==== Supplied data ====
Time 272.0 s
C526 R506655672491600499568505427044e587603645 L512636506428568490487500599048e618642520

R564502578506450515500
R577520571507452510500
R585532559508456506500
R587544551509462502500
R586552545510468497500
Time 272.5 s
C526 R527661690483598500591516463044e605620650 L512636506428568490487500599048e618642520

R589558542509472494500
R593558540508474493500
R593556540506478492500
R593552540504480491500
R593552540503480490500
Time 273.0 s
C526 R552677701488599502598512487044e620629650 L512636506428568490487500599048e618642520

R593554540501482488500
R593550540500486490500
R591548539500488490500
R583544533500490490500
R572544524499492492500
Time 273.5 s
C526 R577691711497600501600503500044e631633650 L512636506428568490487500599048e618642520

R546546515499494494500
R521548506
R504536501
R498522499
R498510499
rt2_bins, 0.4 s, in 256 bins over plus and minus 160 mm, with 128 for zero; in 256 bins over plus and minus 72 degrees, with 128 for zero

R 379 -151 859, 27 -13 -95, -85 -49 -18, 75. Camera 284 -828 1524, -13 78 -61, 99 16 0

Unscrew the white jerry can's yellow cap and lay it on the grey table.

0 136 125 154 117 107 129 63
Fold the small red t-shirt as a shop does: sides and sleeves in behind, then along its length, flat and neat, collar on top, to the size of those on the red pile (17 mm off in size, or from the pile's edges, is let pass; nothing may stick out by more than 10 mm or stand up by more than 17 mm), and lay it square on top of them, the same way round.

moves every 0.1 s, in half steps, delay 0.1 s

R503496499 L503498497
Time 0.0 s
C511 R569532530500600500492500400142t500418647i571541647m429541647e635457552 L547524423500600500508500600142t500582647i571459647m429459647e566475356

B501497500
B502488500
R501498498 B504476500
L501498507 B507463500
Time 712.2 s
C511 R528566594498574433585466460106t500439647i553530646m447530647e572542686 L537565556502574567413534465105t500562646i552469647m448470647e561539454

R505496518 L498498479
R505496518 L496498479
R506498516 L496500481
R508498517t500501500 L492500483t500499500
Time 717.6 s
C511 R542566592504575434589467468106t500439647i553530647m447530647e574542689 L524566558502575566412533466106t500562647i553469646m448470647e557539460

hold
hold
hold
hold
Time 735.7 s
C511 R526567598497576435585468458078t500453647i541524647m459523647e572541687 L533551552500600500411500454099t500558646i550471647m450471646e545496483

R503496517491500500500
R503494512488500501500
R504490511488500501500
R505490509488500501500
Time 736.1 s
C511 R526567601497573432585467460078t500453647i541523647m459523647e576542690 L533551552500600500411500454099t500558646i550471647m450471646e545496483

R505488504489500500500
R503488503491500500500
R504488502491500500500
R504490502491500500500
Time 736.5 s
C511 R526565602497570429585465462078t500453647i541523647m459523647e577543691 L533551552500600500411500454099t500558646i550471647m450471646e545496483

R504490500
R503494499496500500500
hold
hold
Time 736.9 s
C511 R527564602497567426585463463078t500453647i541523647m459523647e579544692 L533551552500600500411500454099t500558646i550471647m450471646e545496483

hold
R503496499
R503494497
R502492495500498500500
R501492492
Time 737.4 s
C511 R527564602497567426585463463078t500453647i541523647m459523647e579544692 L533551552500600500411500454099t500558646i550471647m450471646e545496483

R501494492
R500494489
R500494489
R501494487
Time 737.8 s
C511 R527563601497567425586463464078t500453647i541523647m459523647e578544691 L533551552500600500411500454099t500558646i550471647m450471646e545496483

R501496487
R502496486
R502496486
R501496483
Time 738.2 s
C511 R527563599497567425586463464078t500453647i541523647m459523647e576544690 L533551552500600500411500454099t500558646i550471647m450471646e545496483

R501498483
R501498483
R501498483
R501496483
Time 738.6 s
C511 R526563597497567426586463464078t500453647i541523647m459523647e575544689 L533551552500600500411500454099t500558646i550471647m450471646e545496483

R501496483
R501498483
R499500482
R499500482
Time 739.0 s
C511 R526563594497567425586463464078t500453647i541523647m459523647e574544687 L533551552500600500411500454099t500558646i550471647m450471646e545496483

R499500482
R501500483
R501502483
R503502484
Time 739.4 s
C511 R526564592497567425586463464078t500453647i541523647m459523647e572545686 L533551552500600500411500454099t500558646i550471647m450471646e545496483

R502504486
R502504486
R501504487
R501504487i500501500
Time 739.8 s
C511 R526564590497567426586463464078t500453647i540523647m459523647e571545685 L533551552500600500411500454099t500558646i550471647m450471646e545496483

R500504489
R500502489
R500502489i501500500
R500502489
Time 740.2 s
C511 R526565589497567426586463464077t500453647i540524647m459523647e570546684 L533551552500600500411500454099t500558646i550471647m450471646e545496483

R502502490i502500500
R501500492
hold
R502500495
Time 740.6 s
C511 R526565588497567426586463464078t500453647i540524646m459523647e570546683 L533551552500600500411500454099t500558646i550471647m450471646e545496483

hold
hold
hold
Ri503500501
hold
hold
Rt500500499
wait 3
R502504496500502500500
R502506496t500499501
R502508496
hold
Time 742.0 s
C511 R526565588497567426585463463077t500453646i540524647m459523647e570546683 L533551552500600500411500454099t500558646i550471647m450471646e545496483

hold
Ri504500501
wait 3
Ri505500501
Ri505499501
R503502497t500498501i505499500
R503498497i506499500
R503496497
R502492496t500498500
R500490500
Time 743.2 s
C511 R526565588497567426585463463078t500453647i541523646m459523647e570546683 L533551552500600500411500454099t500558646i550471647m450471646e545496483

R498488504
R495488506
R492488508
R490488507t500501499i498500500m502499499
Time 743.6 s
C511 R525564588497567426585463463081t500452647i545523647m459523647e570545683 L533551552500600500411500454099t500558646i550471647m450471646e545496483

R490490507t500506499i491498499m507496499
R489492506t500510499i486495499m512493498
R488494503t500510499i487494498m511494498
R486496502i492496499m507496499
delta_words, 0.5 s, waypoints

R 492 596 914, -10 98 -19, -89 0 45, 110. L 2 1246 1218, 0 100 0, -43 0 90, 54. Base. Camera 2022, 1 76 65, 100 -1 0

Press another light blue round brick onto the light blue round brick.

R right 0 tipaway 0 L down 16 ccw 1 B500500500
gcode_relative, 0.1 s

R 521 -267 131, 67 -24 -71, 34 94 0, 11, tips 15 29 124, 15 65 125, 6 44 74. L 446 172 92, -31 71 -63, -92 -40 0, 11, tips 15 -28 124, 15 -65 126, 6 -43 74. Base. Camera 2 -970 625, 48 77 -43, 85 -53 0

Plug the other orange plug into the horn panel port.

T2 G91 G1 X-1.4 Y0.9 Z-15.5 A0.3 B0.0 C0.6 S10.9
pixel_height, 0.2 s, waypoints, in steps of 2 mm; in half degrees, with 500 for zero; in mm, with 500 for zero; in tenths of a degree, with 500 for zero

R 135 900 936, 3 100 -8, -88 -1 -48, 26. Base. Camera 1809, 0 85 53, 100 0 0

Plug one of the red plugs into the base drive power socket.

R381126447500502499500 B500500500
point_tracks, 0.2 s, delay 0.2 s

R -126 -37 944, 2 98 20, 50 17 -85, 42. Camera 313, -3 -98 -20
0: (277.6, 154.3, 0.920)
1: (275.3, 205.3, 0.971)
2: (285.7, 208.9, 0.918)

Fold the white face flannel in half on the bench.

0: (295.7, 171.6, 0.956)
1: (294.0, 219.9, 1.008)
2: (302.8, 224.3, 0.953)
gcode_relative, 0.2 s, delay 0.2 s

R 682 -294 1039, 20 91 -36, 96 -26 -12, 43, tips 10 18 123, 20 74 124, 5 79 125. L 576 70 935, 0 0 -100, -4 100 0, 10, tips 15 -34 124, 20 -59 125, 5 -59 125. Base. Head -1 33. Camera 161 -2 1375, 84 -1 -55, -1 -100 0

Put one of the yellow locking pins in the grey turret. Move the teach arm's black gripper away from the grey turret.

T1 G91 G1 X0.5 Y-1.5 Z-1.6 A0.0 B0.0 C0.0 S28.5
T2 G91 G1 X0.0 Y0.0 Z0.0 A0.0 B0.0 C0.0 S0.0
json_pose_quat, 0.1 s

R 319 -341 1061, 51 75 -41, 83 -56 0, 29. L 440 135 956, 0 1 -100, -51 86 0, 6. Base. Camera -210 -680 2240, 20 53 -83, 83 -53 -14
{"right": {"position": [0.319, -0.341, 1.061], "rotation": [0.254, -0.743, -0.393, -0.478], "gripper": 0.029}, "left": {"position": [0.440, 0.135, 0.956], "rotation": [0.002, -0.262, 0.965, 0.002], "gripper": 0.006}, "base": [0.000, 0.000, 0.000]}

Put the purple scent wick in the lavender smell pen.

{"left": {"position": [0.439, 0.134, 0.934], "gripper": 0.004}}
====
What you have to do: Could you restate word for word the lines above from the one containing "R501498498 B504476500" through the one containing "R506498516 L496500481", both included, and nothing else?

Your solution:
R501498498 B504476500
L501498507 B507463500
Time 712.2 s
C511 R528566594498574433585466460106t500439647i553530646m447530647e572542686 L537565556502574567413534465105t500562646i552469647m448470647e561539454

R505496518 L498498479
R505496518 L496498479
R506498516 L496500481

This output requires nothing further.